Der Berner Westen gehört den Grands Ensembles. Ihr Bau setzte in den 1960er-Jahre neue städtebauliche Massstäbe. Auf die Wohnkolosse folgten zügig Schulen und Kindergärten, und was die Planung zu wenig vorgesehen hatte, glichen hochwertige Provisorien aus – so auch in Bern-Brünnen. Heute formiert sich das Schulensemble neu, doch sein Pioniergeist bleibt.
Bilder: Bauart Architekten und Planer AG
Auf einer übrigen Parzelle zwischen dem historischen Brünnengut und einer Gruppe beschaulicher Einfamilienhäuser siedelte sich 1967 die Pavillonschule Brünnen an. Drei erdgeschossige Bauten reihte man rigid in parallele Zeilen. Wenig später kam zur Entlastung der Schule im Tscharnergut eine Kleinturnhalle dazu.
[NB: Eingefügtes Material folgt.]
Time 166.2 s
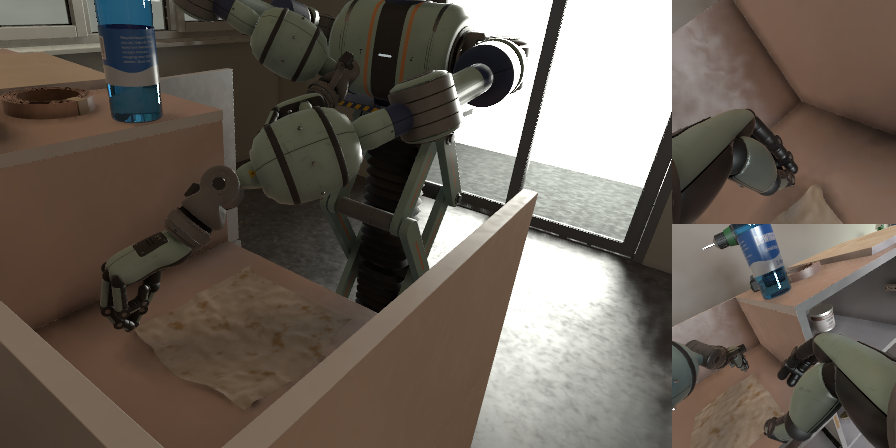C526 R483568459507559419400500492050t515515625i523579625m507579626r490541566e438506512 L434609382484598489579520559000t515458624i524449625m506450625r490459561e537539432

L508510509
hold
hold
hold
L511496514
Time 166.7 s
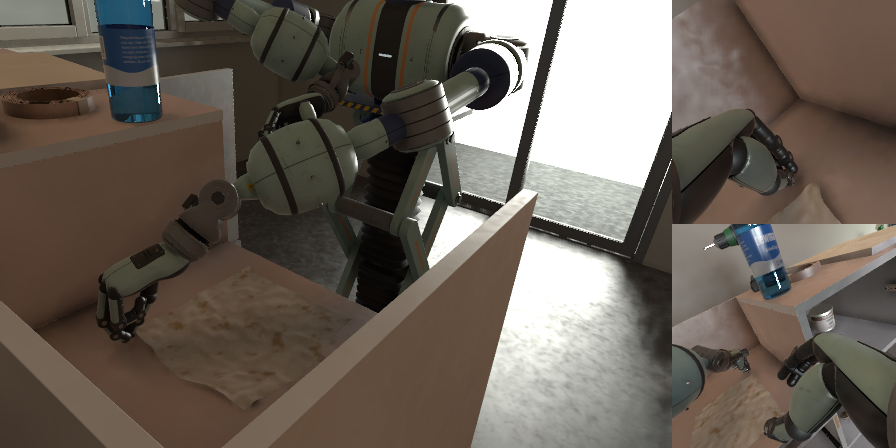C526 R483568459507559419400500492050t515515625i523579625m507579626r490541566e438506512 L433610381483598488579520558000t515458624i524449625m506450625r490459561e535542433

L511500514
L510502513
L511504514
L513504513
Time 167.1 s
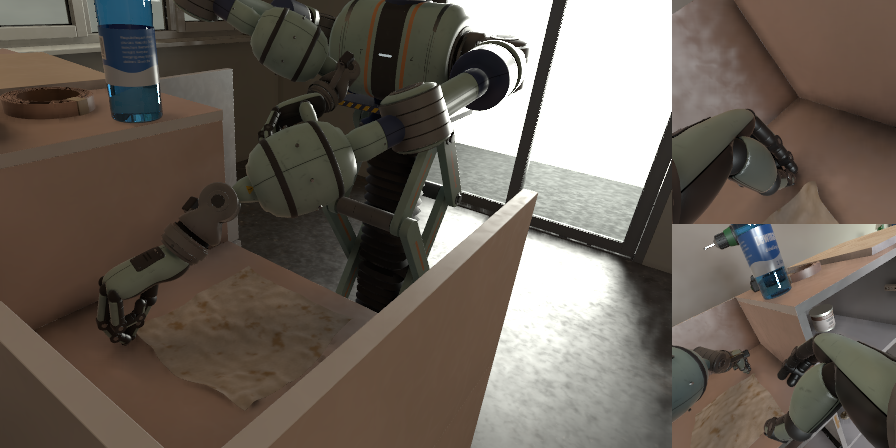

Nach zehn Jahren zügelten zwei weitere Variel-Pavillons von der nahen Waldmannstrasse auf das Areal, und einer wurde zusätzlich neu gebaut. Ein Schulhof war entstanden, Bäume wuchsen und zahlreiche kleinere Veränderungen an den Bauten erzählten von der Aneignung durch ihre Nutzerschaft. Was zur Überbrückung gedacht war, war ein Ensemble mit fünfzig Jahren Schulgeschichte geworden. Ihre Fortsetzung findet sie nun in der Erneuerung der Anlage.
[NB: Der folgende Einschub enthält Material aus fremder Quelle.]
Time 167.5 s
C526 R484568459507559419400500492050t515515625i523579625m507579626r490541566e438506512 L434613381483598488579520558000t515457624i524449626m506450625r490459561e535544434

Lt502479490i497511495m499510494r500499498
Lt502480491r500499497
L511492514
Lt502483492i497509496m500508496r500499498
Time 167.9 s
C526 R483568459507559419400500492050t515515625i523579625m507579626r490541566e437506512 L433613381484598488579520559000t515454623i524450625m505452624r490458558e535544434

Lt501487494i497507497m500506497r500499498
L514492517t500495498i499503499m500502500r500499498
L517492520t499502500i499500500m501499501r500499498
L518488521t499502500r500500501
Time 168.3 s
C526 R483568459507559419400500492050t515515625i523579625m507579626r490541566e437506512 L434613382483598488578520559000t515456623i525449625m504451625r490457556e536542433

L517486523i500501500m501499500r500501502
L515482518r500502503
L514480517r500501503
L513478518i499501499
Variel, eine fertige Lösung
Die Brünnen-Pavillons waren Pionierbauten. Für ihre Erstellung hatte die Stadt die Zuger Elcon AG engagiert. Sie brachte dreimal neun fertig ausgebaute Raumzellen des Modulsystems Variel auf die Baustelle und montierte sie dort auf den vor Ort erstellten Betonfundamenten. Variel war nicht nur ein industriell vorgefertigtes Raummodul, sondern wurde als umfassende Lösung angeboten: Als transportable Module liessen sich Variels gut als Provisorien bewilligen, ihre Standardisierung hielt die Planungs- und Produktionszeit kurz. Als Generalunternehmung koordinierte Elcon dabei alles, von der Planung bis zur Ausführung.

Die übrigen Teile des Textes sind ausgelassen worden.